O Brasil teve 65.602 pessoas assassinadas em 2017. É o que revela o Atlas da Violência, feito pelo Instituto de Pesquisa Econômica Aplicada (Ipea) e pelo Fórum Brasileiro de Segurança Pública e publicado nesta quarta-feira (5). O número indica o registro de 1.707 mortes a mais que o divulgado pelo próprio fórum em seu anuário, que tem como base os dados das secretarias da Segurança. Os dados do Atlas são do Sistema de Informações sobre Mortalidade, do Ministério da Saúde. Trata-se do maior nível histórico de letalidade violenta intencional no país, que atingiu uma taxa de 31,6 mortes violentas para cada 100 mil habitantes. “O que está acontecendo no Brasil é algo realmente estonteante e fora dos padrões mundiais. Poucos países se aproximam do Brasil em termos de taxa de homicídio”, afirmou Daniel Cerqueira, coordenador da pesquisa, em uma entrevista coletiva nesta quarta, no Rio de Janeiro. O estudo explica o motivo de os dados da segurança pública e da saúde destoarem. “Segurança pública e Saúde contam com metodologias distintas para contabilização das mortes, pois seus sistemas de informação servem a propósitos distintos.
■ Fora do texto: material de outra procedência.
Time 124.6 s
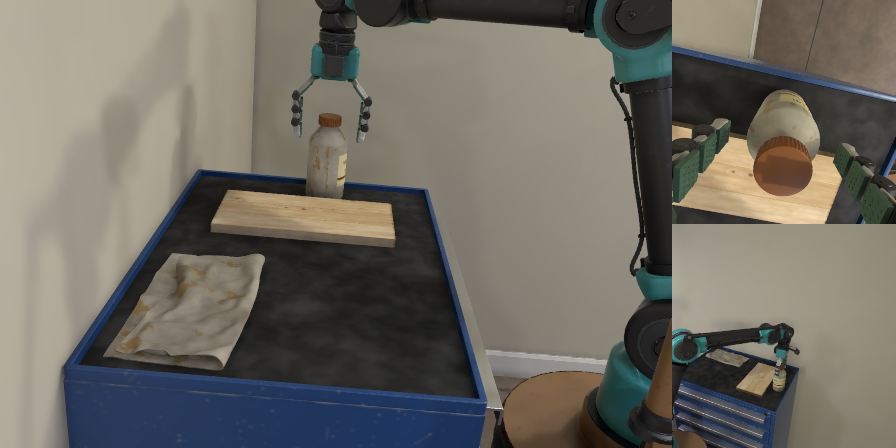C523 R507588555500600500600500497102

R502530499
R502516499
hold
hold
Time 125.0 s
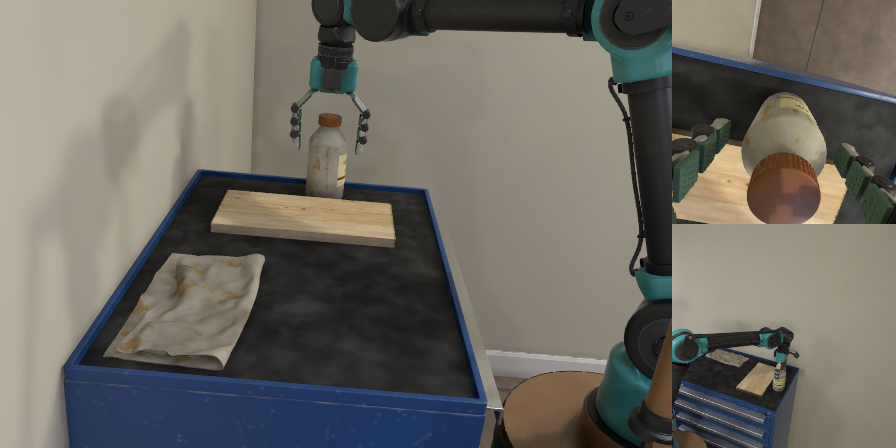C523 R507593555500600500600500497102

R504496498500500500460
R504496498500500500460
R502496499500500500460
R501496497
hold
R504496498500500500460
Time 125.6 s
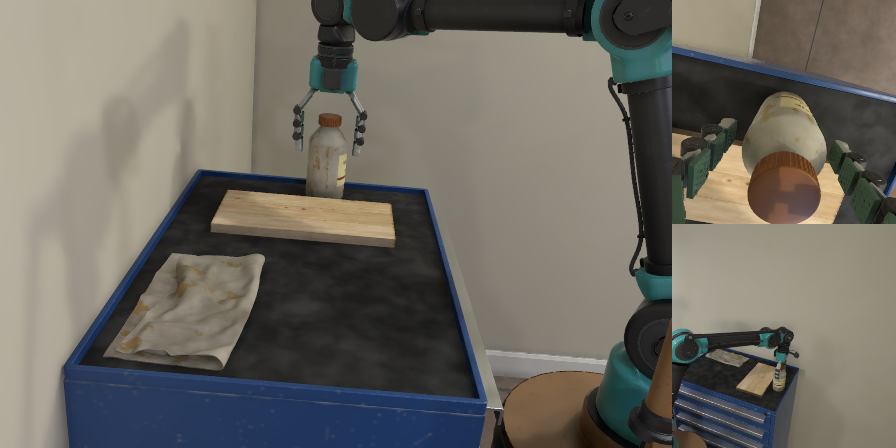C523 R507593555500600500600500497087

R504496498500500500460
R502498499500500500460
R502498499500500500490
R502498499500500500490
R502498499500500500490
Para o sistema de segurança pública e justiça criminal importa saber se houve ou não um crime e tipificá-lo de acordo com a categoria penal correta, ao passo que para a saúde importam as informações de cunho epidemiológico relacionadas ao perfil da vítima e em que contexto morreu”, diz o Atlas.”Cada sistema estatístico refletirá, portanto, as preocupações pertinentes ao seu universo e nenhum deles é necessariamente superior a priori. Isso significa que os dados de ambas as fontes nunca serão iguais, mas precisam ser congruentes”, completa o documento.O relatório mostra que ambas as fontes apresentam a mesma tendência e números bastante similares entre 2013 e 2017. “Mas se entre 2014 e 2016 a diferença entre os dois sistemas não ultrapassa 1,4%, em 2017 a diferença atinge 2,7%”, afirmam os pesquisadores.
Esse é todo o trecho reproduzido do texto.